Lutz, although, was rapidly overwhelmed by an outpouring of help. People from Wichita and much past reached out. Community members gathered on the Jackie Robinson Pavilion as a form of vigil. They positioned roses and a purple hat with the quantity 42 the place the statue as soon as stood. A heart-shaped word on the flowers learn: We miss you. They discovered the mildew from the unique statue is nonetheless viable, and a GoFundMe account raised practically $50,000 for a new statue in two days.
We had a good, if not heat, gathering on the website of our stolen Jackie Robinson statue. Thanks to everybody who got here out. It was good to be collectively, and particularly to see a good variety of our children and gamers. I really like them. pic.twitter.com/3jHwUYfJJS
— Bob Lutz (@boblutz) January 27, 2024
Lutz additionally acquired phrases of encouragement from Bob Kendrick, president of the Negro Leagues Museum in Kansas City, Mo., who had visited League 42 in 2022 and brought a image with the Robinson statue. “We got your back,” Kendrick informed him.
“They’re doing tremendously valuable work in opening up opportunities for kids of all colors to play this game, which is something that the museum has as part of its mission,” Kendrick stated. “We’re here to preserve a precious piece of baseball americana and its past. We also have an important role in helping grow our game.”
The lack of the statue, Kendrick stated, can function an unlucky reminder of the hatred that also persists in society.
“With progress,” Kendrick stated, “comes that tendency to forget.”
In 2021, locals in Cairo, Ga., found a historic marker commemorating the place of Robinson’s beginning had been peppered with hearth from a shotgun. Authorities noticed heightened injury around the phrases “Negro American” and “baseball’s color barrier.” Major League Baseball responded with a $40,000 reward to the Georgia Historical Society, permitting for a new marker and an endowment fund in Robinson’s title.
In Wichita, whereas police proceed their seek for the perpetrators behind the theft, the neighborhood continues to rally behind the group. It has left Lutz emotionally overwhelmed in a totally different approach.

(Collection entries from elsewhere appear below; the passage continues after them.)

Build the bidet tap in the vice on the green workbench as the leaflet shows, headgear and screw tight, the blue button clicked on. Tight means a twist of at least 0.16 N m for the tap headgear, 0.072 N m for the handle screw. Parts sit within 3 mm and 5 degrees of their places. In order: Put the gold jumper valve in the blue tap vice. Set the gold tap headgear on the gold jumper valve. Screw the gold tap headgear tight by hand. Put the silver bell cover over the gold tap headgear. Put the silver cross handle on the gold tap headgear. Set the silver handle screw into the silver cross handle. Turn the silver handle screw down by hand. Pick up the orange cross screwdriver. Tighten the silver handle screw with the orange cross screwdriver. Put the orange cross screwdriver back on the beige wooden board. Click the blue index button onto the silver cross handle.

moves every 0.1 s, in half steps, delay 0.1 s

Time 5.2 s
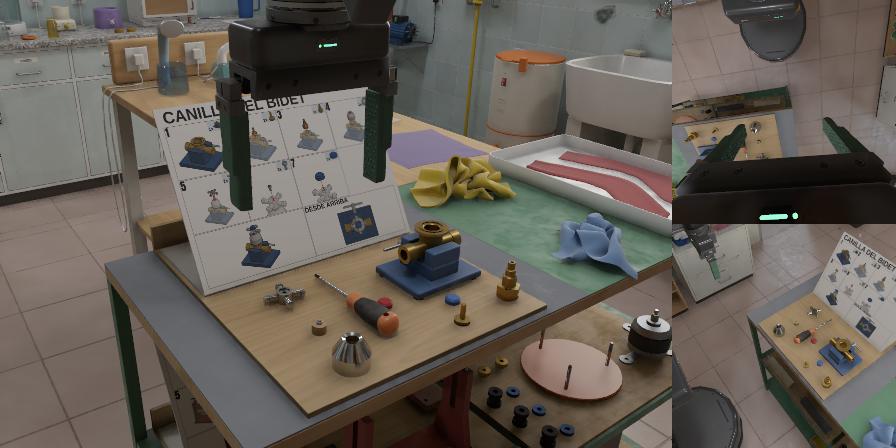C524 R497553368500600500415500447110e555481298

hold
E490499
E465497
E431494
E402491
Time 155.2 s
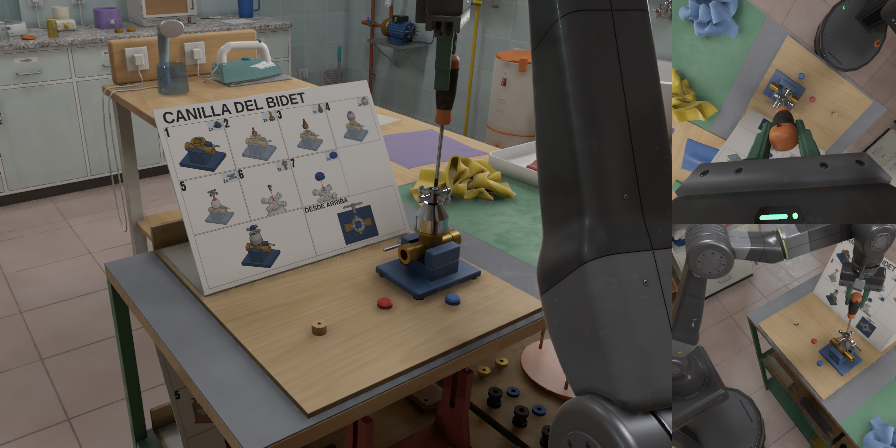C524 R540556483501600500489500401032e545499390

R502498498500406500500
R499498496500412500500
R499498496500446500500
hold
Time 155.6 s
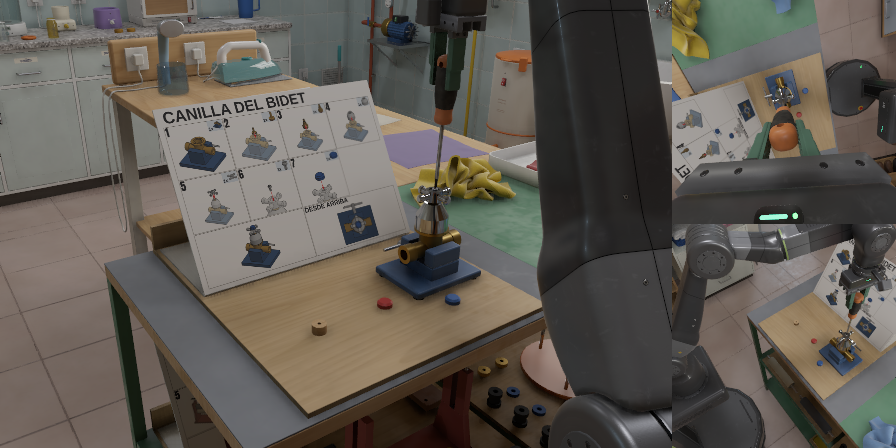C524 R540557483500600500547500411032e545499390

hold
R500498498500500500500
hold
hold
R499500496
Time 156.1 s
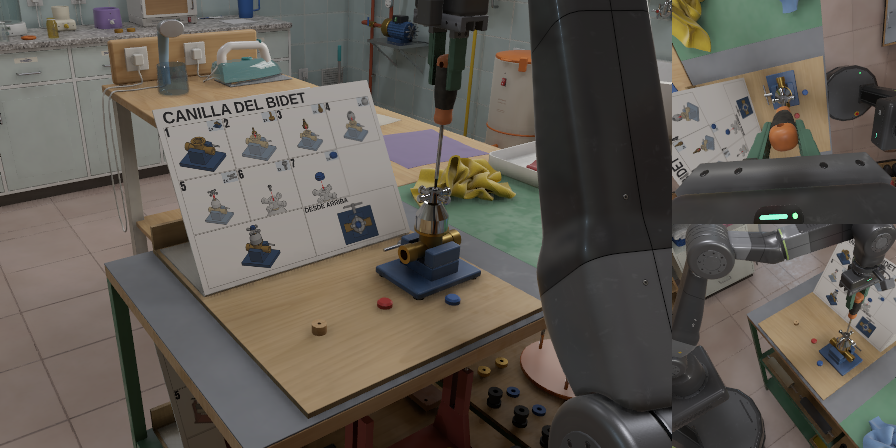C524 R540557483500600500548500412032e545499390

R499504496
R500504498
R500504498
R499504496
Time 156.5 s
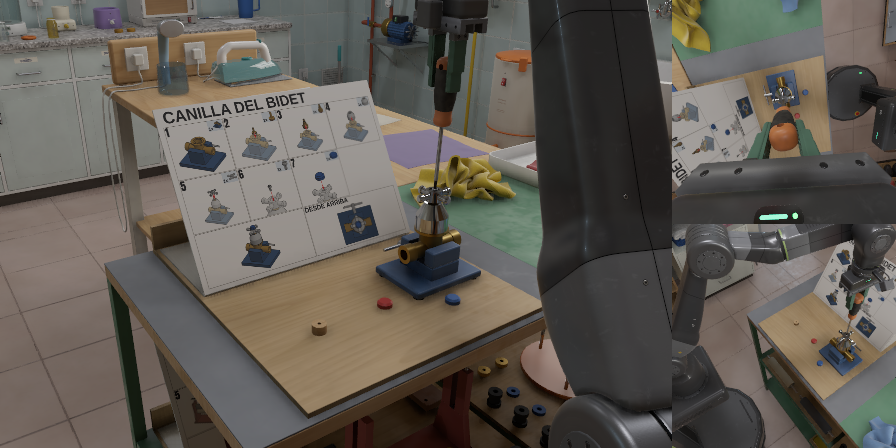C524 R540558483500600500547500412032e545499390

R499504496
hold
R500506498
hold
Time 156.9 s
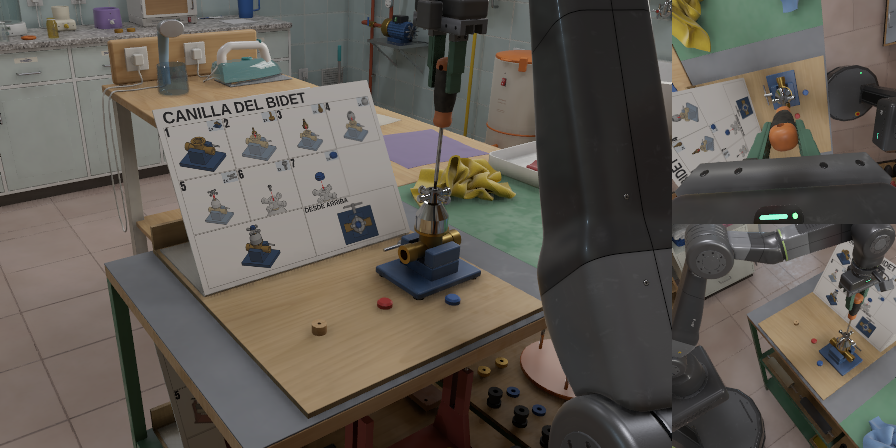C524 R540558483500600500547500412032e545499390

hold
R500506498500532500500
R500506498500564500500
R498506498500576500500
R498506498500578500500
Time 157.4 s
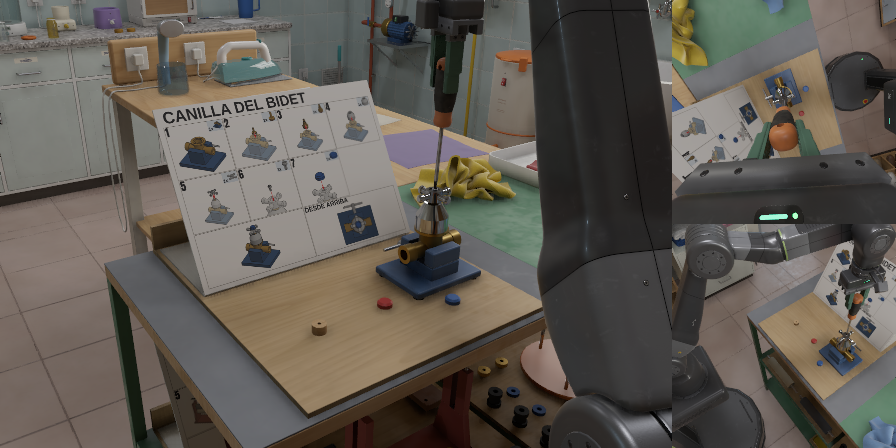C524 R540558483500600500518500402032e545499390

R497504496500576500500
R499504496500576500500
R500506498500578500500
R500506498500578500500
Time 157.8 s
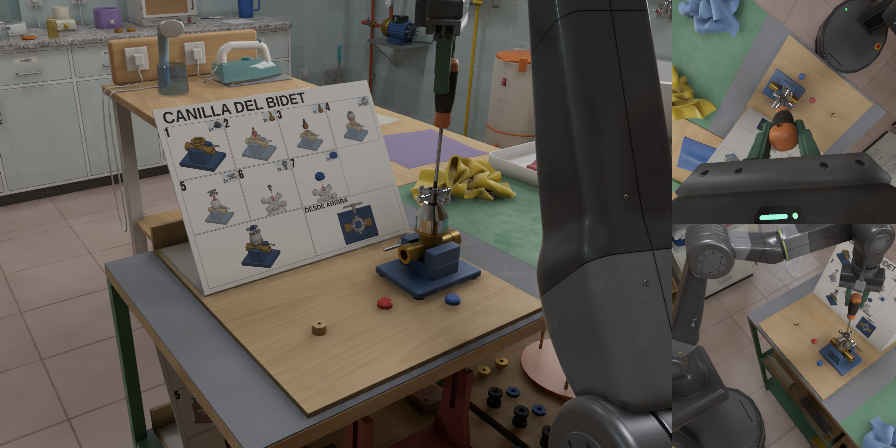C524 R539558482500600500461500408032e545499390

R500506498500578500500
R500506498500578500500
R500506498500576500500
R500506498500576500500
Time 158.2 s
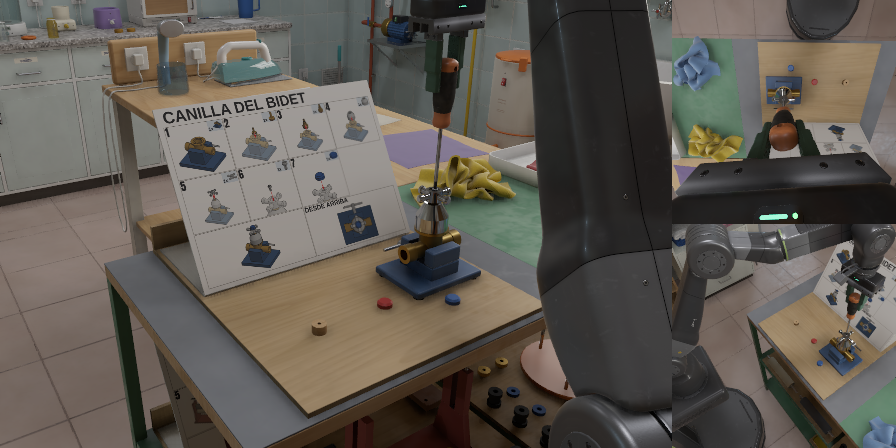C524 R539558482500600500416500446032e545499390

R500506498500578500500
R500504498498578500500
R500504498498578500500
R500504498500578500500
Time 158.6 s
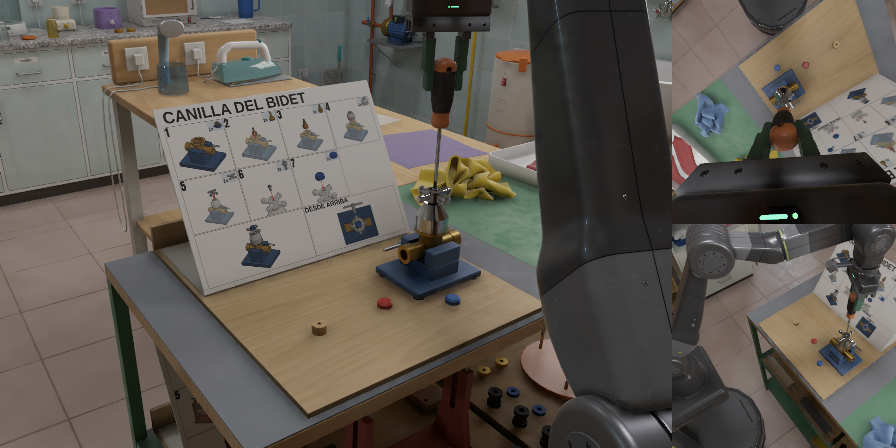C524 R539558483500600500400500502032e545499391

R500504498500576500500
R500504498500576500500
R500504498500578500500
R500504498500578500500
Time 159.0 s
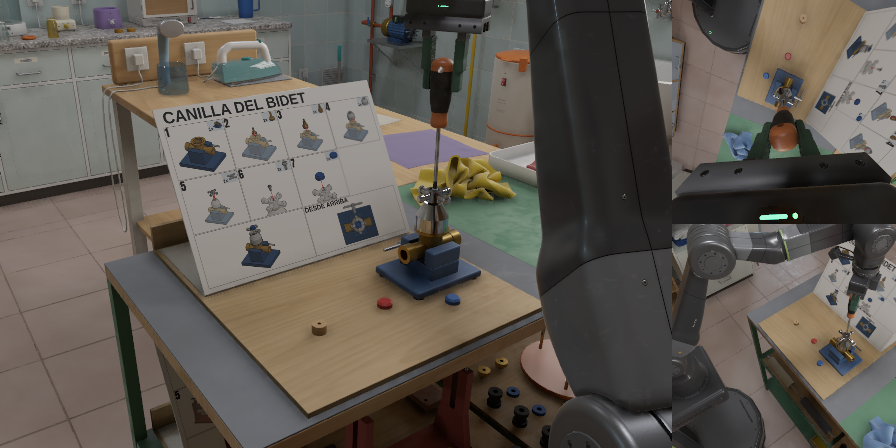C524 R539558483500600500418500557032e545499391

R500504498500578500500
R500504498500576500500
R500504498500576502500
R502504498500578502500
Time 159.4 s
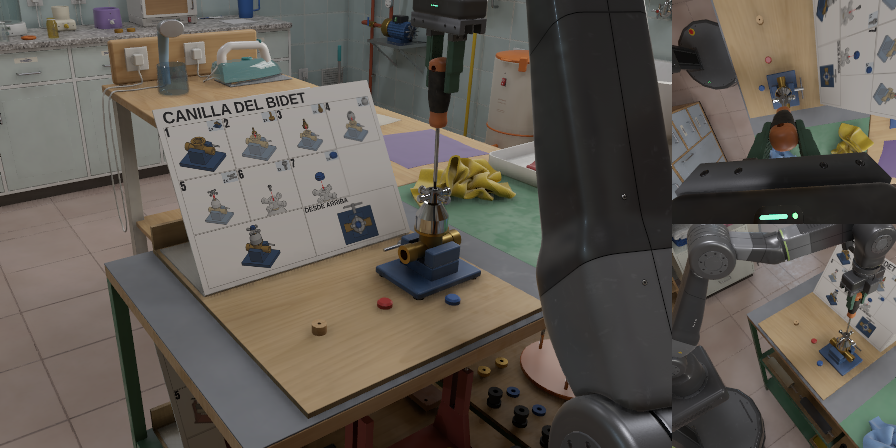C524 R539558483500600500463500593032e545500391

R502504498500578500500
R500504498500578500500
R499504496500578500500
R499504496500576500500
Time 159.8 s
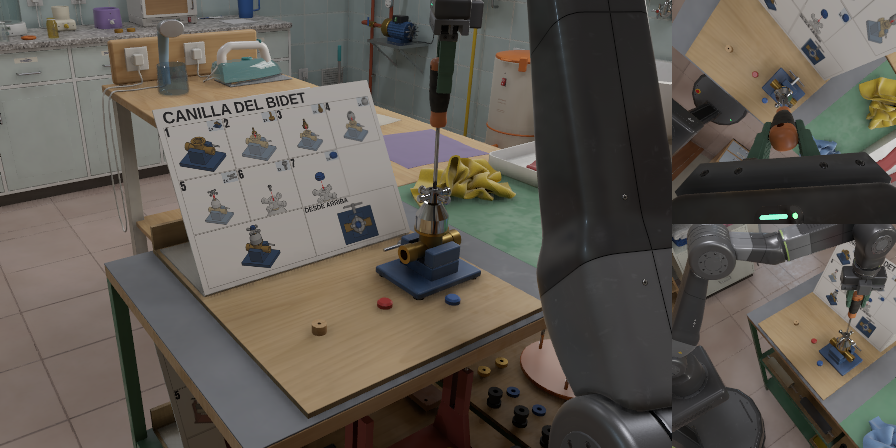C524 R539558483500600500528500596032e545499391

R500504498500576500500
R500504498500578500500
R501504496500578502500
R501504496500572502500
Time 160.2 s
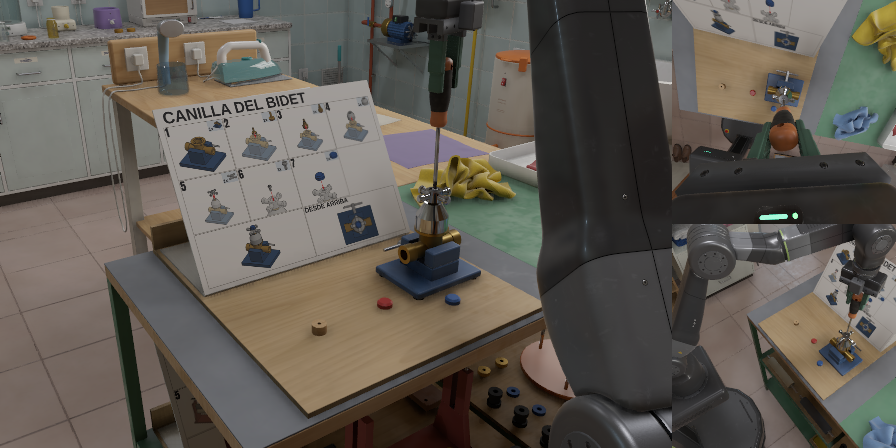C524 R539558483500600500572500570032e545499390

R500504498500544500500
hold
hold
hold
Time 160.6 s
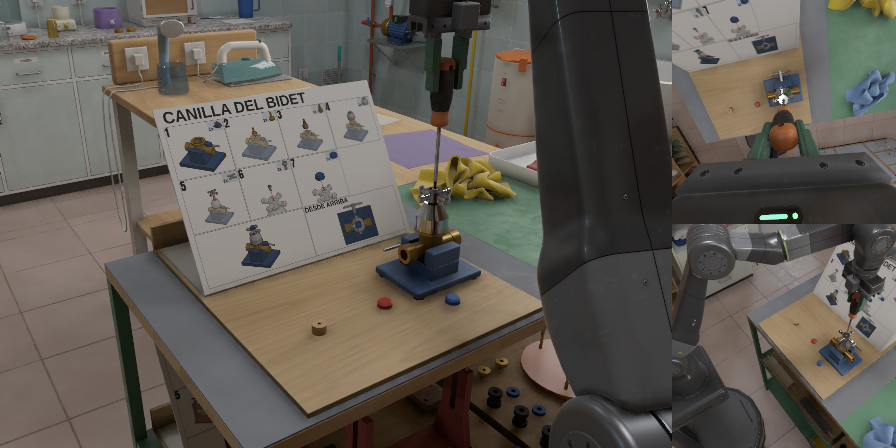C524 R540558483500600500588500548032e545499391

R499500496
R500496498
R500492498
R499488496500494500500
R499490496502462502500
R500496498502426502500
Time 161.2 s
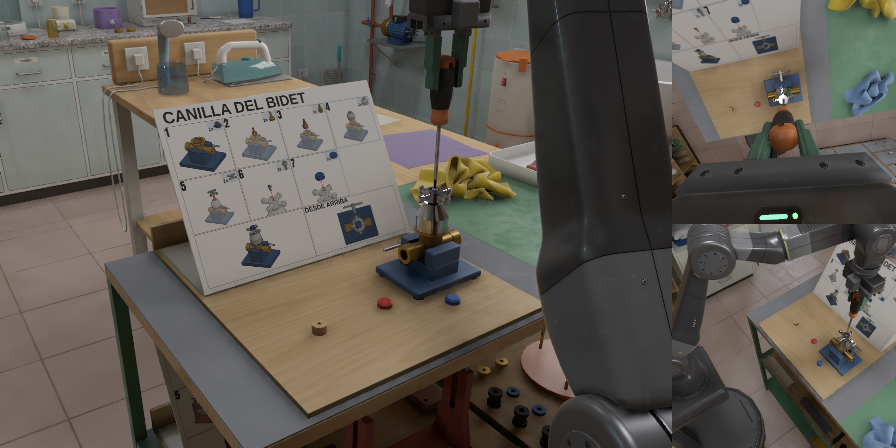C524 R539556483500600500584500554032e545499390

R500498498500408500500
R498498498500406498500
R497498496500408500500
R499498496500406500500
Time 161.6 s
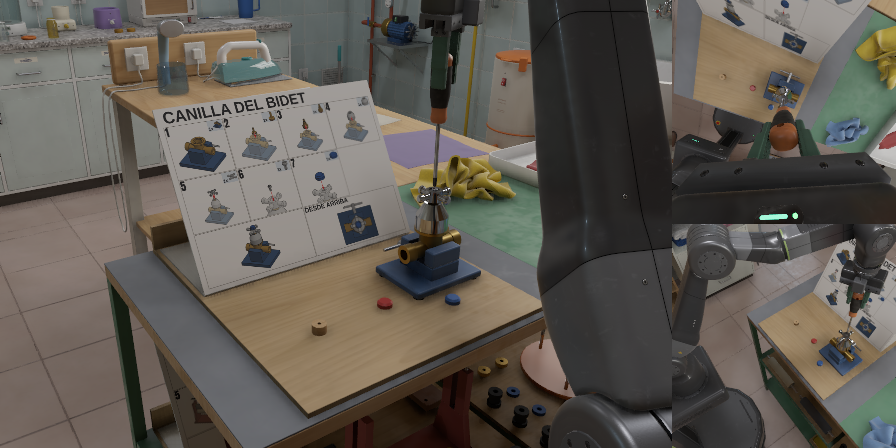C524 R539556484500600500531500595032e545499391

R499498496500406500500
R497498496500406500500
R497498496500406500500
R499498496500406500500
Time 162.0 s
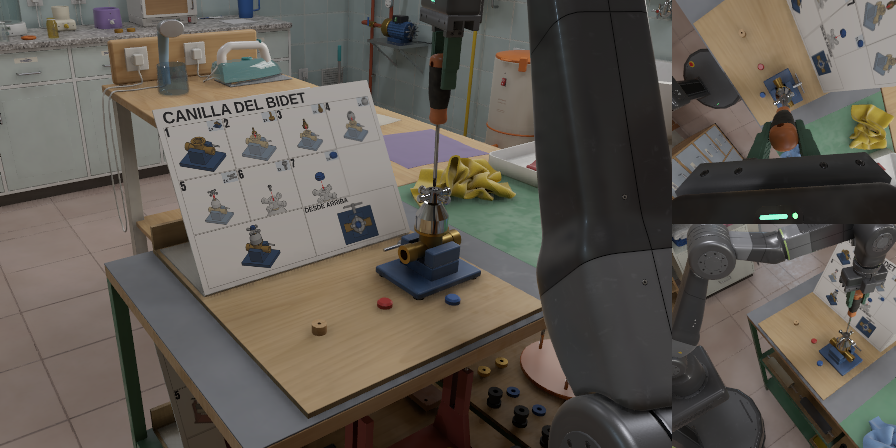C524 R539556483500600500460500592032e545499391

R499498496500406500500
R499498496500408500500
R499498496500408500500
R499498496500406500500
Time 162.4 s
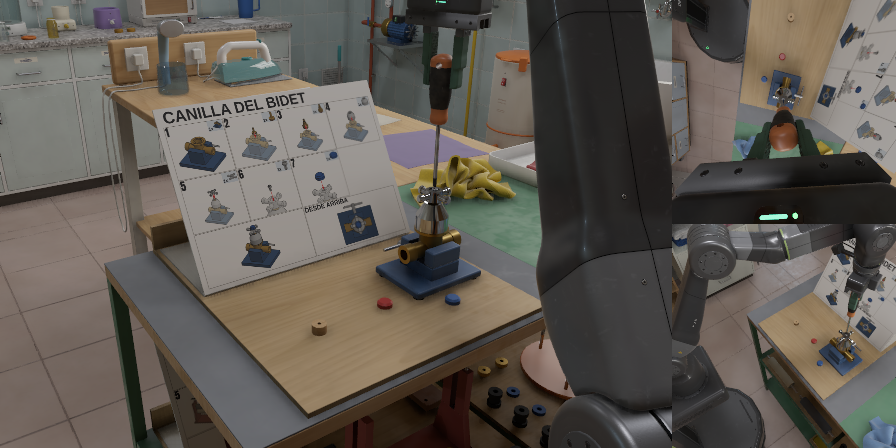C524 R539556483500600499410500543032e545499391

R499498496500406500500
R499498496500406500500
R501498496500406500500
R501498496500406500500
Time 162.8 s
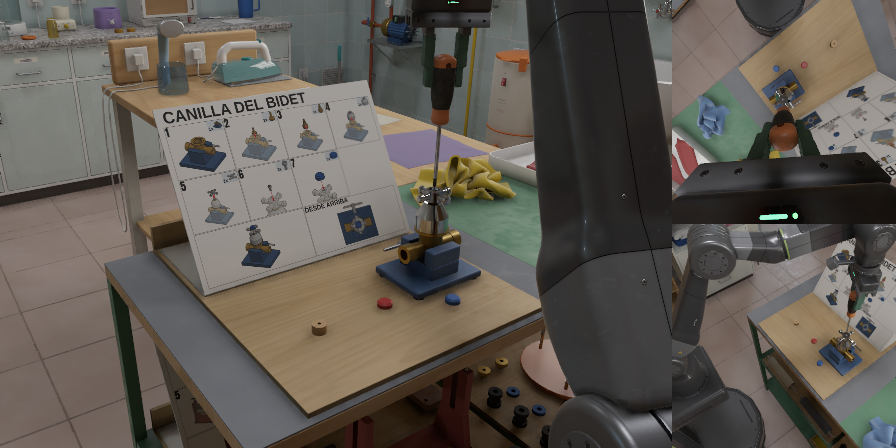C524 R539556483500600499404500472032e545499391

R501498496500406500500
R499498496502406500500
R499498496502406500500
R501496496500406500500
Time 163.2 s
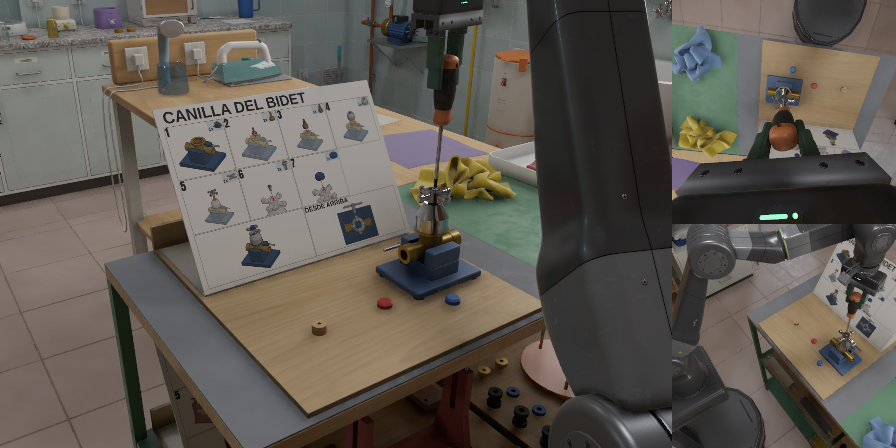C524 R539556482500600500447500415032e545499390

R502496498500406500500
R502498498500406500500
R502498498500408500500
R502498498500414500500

Observing from afar, Kendrick notes the parallels between League 42 and the person it honors.
“You can steal the statue, but you cannot steal the spirit of what Jackie represented,” Kendrick stated. “I think what you’re seeing from the public at large is a Jackie Robinson-like resolve for good to overcome evil. And so every time that you’re ready to give up on humanity — and we know we can’t give up on humanity — humanity steps up to the plate and reminds us of what we already know: There are more good people than bad people. Always has been, always will be.”
Since the theft of the statue, Lutz has been offering fixed updates on his Facebook web page. In a put up Tuesday, he vented concerning the unknowable motives behind those that stole and burned the statue. Why did they do it? Have they felt any regret? Do they know of Jackie Robinson and why he stays such a poignant image of hope?
“I hope to learn more about the perpetrators in the coming days,” Lutz wrote. “If they were brought into my office at the Leslie Rudd Learning Center, I would not be angry. I would ask them the questions I’ve posed here. And I hope I would listen.”